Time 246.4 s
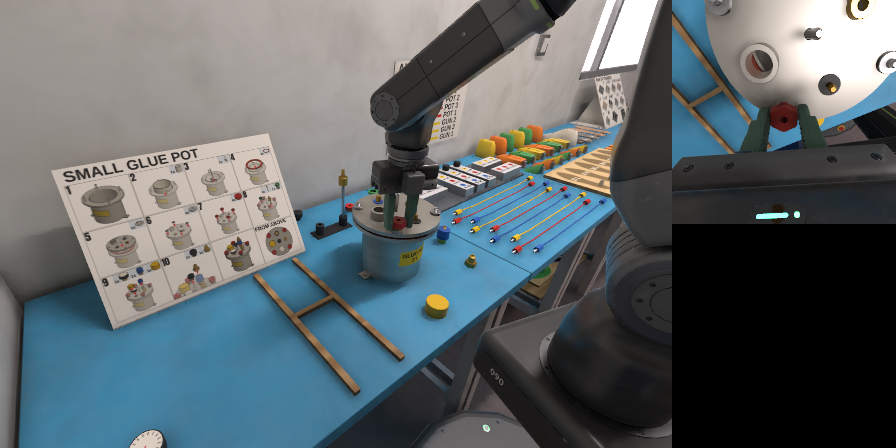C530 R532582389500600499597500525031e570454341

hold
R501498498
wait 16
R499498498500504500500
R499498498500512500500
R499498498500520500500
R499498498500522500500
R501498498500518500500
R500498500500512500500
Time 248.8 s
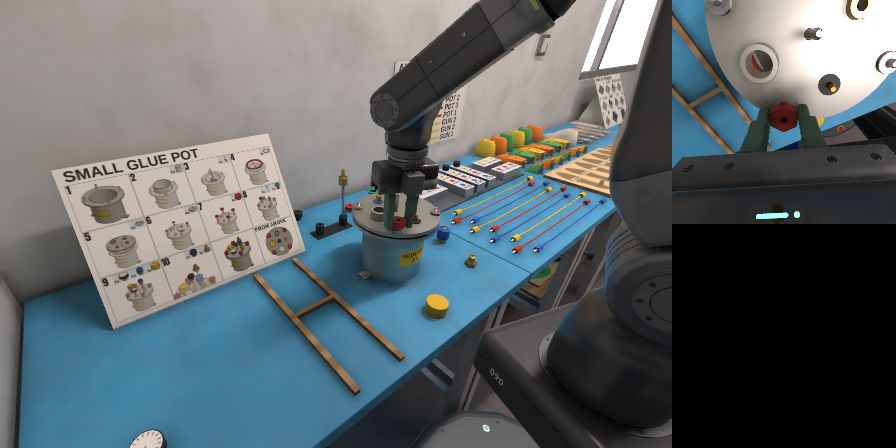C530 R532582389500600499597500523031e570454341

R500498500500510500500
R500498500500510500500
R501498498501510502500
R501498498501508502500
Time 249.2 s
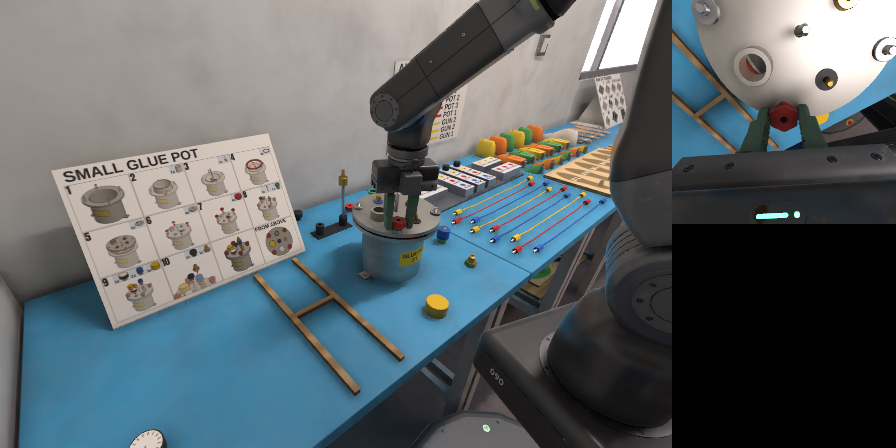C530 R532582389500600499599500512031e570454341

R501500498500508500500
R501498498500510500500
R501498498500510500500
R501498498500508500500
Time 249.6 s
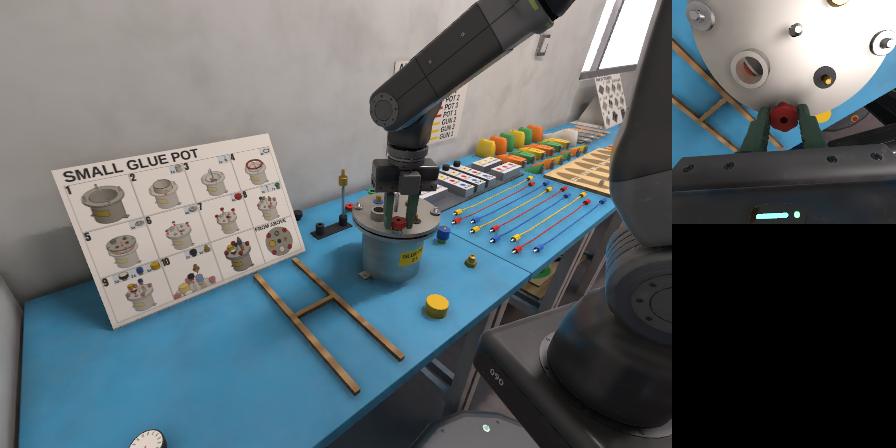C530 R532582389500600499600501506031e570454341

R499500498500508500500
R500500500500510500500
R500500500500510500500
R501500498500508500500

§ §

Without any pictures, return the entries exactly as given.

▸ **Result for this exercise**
Time 246.4 s
C530 R532582389500600499597500525031e570454341

hold
R501498498
wait 16
R499498498500504500500
R499498498500512500500
R499498498500520500500
R499498498500522500500
R501498498500518500500
R500498500500512500500
Time 248.8 s
C530 R532582389500600499597500523031e570454341

R500498500500510500500
R500498500500510500500
R501498498501510502500
R501498498501508502500
Time 249.2 s
C530 R532582389500600499599500512031e570454341

R501500498500508500500
R501498498500510500500
R501498498500510500500
R501498498500508500500
Time 249.6 s
C530 R532582389500600499600501506031e570454341

R499500498500508500500
R500500500500510500500
R500500500500510500500
R501500498500508500500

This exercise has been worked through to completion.